@neuralsea/workspace-indexer

v0.6.4

Published

2 months ago

Local-first multi-repo workspace indexer (semantic embeddings + git-aware incremental updates + hybrid retrieval profiles) for AI agents.

Downloads

0High
0Medium
0Low

neuralsea

@neuralsea/workspace-indexer

A local-first, multi-repo workspace indexer for AI agents (e.g. your custom agent “Damocles”).

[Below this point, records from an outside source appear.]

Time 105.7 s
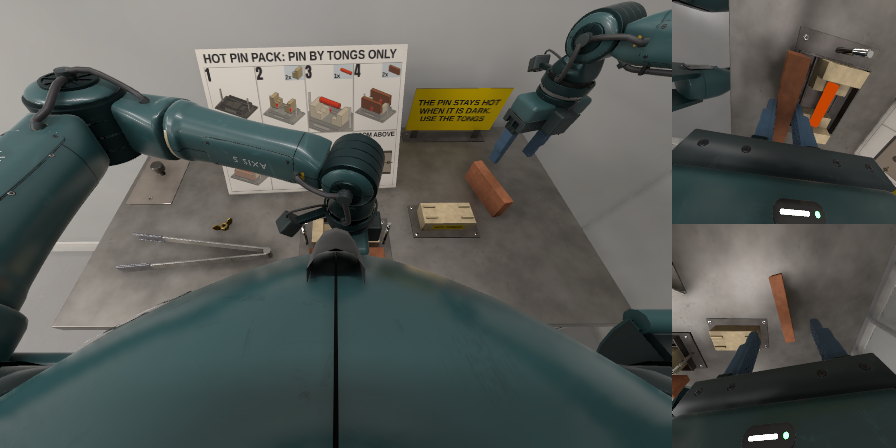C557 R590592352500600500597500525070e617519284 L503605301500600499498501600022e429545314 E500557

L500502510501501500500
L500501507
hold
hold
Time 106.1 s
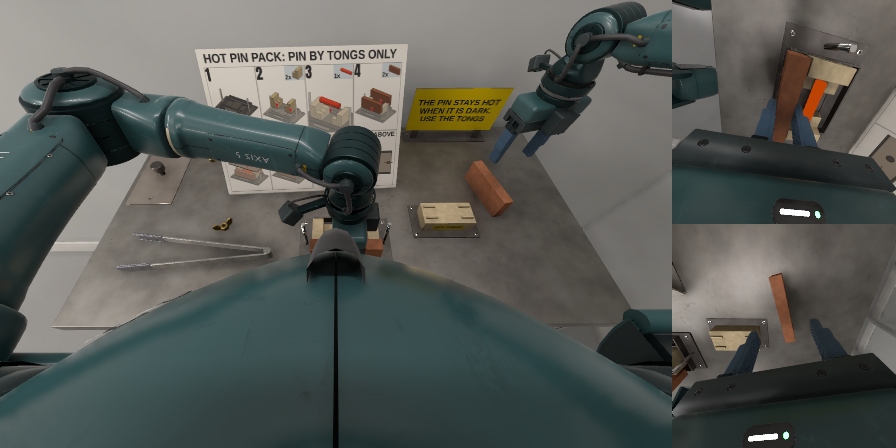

This package provides high-fidelity indexing, retrieval, and context expansion across entire workspaces, while remaining safe to run locally (including VS Code extension hosts).

Default index backends

Catalogue / Indexing DB: SQLite via sql.js (WASM)
Runs everywhere (Node, VS Code extension host, webview environments). No native binaries required.
Vector backend: bruteforce (default)
Zero‑config, in‑memory exact search.
Graph backend: disabled by default

For enterprise‑scale persistence and performance, configure a remote vector backend such as Qdrant, and optionally a graph backend such as Neo4j.

What this package provides

Whole‑workspace indexing
Multiple Git repositories under a single workspace root.
Meaningful chunking
TypeScript/JavaScript AST‑aware chunking with robust fallbacks for other languages.
Semantic embeddings
Pluggable providers:
- Ollama (local)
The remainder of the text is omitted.